For illustration, Fig. 3.3 presents an example of participating and non-participating hospitals in a hospital-based surveillance programme. All fetuses or neonates with congenital anomalies born to mothers in participating hospitals, regardless of maternal residency, are included in the programme (1 to 4 in Fig. 3.3). Fetuses or neonates with congenital anomalies born to resident mothers but born outside of a participating hospital or at home are not included. Fetuses or neonates with congenital anomalies born to nonresident mothers are included if they are born in a participating hospital.

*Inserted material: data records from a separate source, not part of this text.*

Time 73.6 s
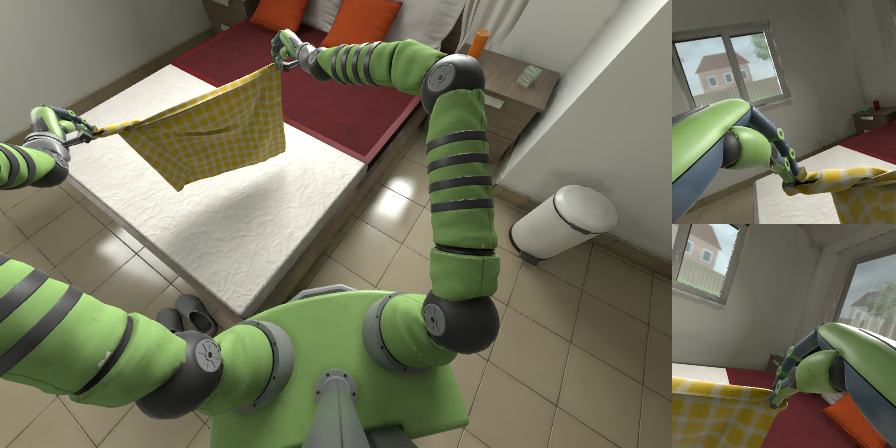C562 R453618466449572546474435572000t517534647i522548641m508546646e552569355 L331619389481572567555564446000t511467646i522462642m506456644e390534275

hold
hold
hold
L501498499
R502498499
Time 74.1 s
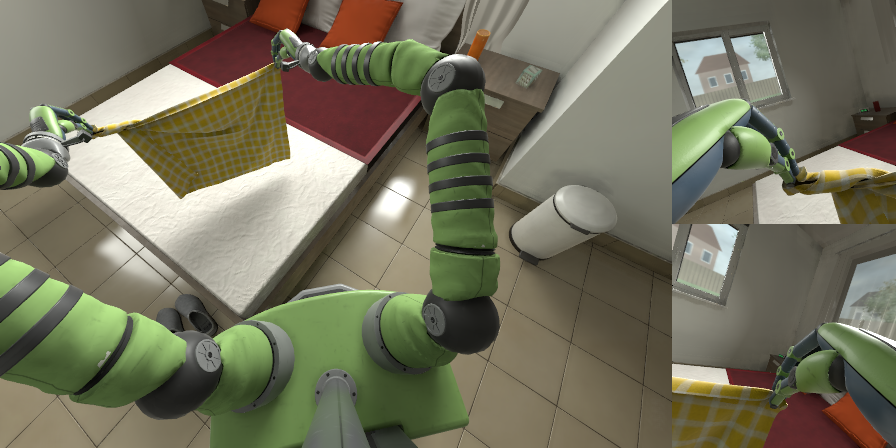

Ascertainment of fetuses or neonates identified with congenital anomalies in participating hospitals can vary. While some are primary hospitals, others may be specialized centres for certain conditions, or for prenatal diagnosis and care, and serve as referral hospitals for patients outside the catchment area. As discussed, such hospitals would disproportionately serve fetuses or neonates with congenital anomalies, thus introducing bias in the calculation of their birth prevalence.

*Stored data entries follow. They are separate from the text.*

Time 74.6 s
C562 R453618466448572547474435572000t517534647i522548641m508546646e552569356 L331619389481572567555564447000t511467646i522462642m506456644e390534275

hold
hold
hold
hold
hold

The magnitude of bias may change over time, with fluctuations in referral patterns and the proportion of births occurring outside the hospital setting. This could lead to changes in rates that have nothing to do with the underlying prevalence, but are the result of referral patterns. Also, the bias will depend on how many hospitals or facilities are included – all, half or only a small percentage.

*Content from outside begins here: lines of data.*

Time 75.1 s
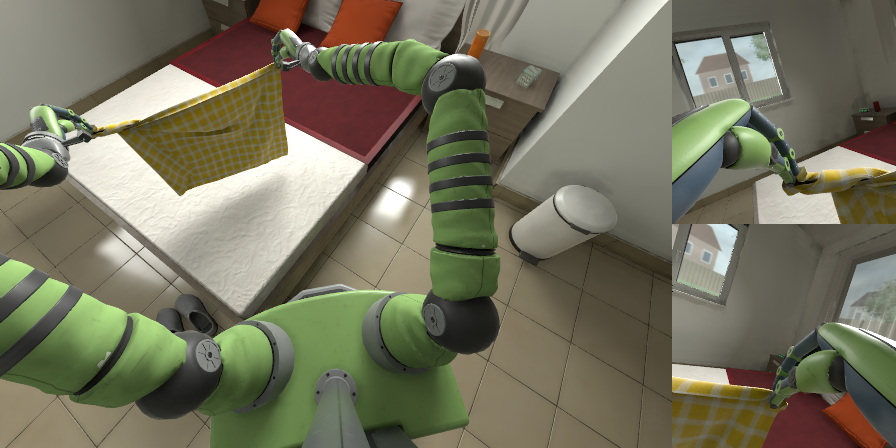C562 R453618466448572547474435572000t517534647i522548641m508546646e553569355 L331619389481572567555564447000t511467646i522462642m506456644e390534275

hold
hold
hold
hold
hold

Estimates of birth outcomes with congenital anomalies in hospital-based surveillance programmes represent only those births at reporting hospitals in which data are collected. The prevalence estimates could, therefore, be biased, particularly if the hospital births are a minority of all births, if they receive a high proportion of difficult or complicated pregnancies, and/or if they are not representative of the population of interest. Bias limits the representativeness and usefulness of the data for surveillance. However, if nearly all hospitals in a country participate in the surveillance programme and nearly all births occur in hospitals, the surveillance programme may approximate a population-based surveillance programme.

Finally, a subset of facility-based or hospital-based surveillance known as sentinel surveillance is generally set up in key sites, to obtain rapid estimates of the occurrence of a birth outcome. Because congenital anomalies are relatively rare events, sentinel surveillance programmes may not be very effective for capturing congenital anomalies.

Fig. 3.3 Catchment area for a hospital-based surveillance programme

Although population-based and hospital-based surveillance programmes have clear differences, there are some characteristics that are common to both. These include:

  • participating clinicians can be motivated “champions” – leaders who are committed to the programme;
  • data collected are useful for documenting that a problem may exist;
  • data collected are useful for alerting health and government officials to the need for investing further in possible causes and prevention strategies;
  • affected children can be referred to services;
  • high-quality case data, including data on potential risk factors, can be generated.